訪日観光外国人の保険事情

 昨年(2016年)の訪日外国人観光客は、2011年の約4倍となる2,400万人あまりでした(日本政府観光局による)。この外国人観光客を対象とした観光庁の調査によると、このうち4%の方が旅行中にけがや病気をし、うち約4割が病院を利用したそうです。そして、このうち全体の約3割の方が旅行保険などに加入していなかったとのこと。背景としては、主に途上国からの旅行者が、旅費をできるだけ抑えるために加入に至らなかったことが挙げられます。

 

 先日、大々的にニュースで取り上げられていた例では、タイから約20日間の予定で訪日していた方が、帰国当日に倒れてしまい、病院搬送されました。血管が詰まり心臓の筋肉が機能しなくなりかけている非常に危険な状態だったといい、約10日間で5回にもわたる手術や治療が必要でした。ご本人は、無事意識が回復し、3か月後には退院し無事帰国されたそうです。

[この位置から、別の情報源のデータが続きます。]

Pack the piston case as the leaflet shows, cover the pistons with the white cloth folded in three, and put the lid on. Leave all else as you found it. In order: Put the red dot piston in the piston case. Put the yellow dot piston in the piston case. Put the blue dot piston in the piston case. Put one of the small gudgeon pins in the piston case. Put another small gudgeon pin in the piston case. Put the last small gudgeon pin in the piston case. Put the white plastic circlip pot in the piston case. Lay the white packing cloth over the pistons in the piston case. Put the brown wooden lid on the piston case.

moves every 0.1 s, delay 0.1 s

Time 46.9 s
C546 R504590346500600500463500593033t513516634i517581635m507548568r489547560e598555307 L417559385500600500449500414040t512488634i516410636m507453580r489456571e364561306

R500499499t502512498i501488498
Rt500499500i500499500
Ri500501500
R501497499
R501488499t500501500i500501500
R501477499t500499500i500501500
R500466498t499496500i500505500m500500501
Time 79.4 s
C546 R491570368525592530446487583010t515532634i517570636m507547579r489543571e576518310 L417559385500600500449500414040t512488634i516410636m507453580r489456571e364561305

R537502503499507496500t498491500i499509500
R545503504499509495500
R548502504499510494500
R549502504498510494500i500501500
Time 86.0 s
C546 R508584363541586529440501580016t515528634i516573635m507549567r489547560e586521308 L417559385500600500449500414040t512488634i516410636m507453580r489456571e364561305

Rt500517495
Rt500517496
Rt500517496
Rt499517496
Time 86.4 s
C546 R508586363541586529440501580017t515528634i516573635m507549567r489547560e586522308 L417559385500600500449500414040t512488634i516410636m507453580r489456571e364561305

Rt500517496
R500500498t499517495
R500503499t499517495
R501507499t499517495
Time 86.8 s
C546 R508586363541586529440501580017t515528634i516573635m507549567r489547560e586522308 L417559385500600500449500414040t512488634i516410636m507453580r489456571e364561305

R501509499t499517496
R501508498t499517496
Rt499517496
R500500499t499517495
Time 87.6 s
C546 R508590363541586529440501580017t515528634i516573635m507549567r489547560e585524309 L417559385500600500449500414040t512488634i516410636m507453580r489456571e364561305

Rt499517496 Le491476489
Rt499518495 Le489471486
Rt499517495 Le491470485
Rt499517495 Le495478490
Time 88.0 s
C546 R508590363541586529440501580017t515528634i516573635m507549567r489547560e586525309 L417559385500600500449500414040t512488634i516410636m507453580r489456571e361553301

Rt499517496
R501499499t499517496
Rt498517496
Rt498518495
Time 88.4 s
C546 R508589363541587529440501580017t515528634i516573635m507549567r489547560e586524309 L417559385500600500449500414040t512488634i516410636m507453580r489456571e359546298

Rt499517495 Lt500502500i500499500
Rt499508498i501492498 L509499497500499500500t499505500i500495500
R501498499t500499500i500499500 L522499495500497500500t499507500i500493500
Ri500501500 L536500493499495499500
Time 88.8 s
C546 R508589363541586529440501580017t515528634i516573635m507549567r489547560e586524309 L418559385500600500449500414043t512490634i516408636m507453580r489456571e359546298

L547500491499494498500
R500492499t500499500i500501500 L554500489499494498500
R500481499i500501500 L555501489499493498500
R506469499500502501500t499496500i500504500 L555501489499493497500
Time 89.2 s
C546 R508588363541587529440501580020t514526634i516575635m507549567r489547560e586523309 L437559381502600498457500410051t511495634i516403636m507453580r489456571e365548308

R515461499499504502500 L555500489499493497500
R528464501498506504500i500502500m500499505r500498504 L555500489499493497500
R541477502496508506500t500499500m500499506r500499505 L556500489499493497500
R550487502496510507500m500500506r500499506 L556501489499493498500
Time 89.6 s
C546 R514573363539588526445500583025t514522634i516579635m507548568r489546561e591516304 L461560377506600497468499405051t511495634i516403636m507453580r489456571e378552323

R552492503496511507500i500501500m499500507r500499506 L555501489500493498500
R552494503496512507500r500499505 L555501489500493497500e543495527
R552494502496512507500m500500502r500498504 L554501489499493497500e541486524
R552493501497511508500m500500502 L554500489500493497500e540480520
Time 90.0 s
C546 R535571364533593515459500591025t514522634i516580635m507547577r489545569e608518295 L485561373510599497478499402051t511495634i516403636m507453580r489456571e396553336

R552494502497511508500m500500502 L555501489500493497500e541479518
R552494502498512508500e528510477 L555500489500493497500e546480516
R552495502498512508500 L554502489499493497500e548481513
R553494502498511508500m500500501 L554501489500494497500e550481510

 これだけならとてもおめでたいニュースなのですが、問題はその医療費なのです。治療総額は約1,800万円。この方は旅行保険を掛けていなかったため、とんでもない額に!そこで、タイ国内の友人や有志らが募金を募り、なんとか50万バーツ(約150万円)が集まったのですが、まだまだ足りない分は現在、在日タイ大使館が立て替えているのです。

 

 このようなケースが増えており、大阪府内で回答のあった147病院のうち、昨年5~7月に20機関(27件)で未払いが発生し、その総額は1,500万円超となりました(近畿運輸局の調査による)。何年かけてもきちんと支払う方もいれば、帰国後連絡がつかなくなるケースも多いようです。

 

 日本の旅行会社だと、ツアーの申し込みと同時に保険加入するシステムが圧倒的多数かと思いますが、そうでなくても、海外旅行の際の保険は加入必須ですよね!日本だと救急搬送は無料ですが、国によってはかなり高額となる場合もあるようですし、まだまだ元気だからと軽く見ていても、いつどんな病気にかかってしまうかわからないですからね。

 

 保険業界では、外国人旅行者向けの商品の販売に注力しはじめているようです。

翻訳機能や、病院の紹介、また日本の文化・マナーについてレクチャーが受けられるスマホアプリの提供などの付加価値をつけて、加入を促進しています。

 この分野でも、3年後のオリンピックイヤーに向けてかなりの成長が期待できそうですね!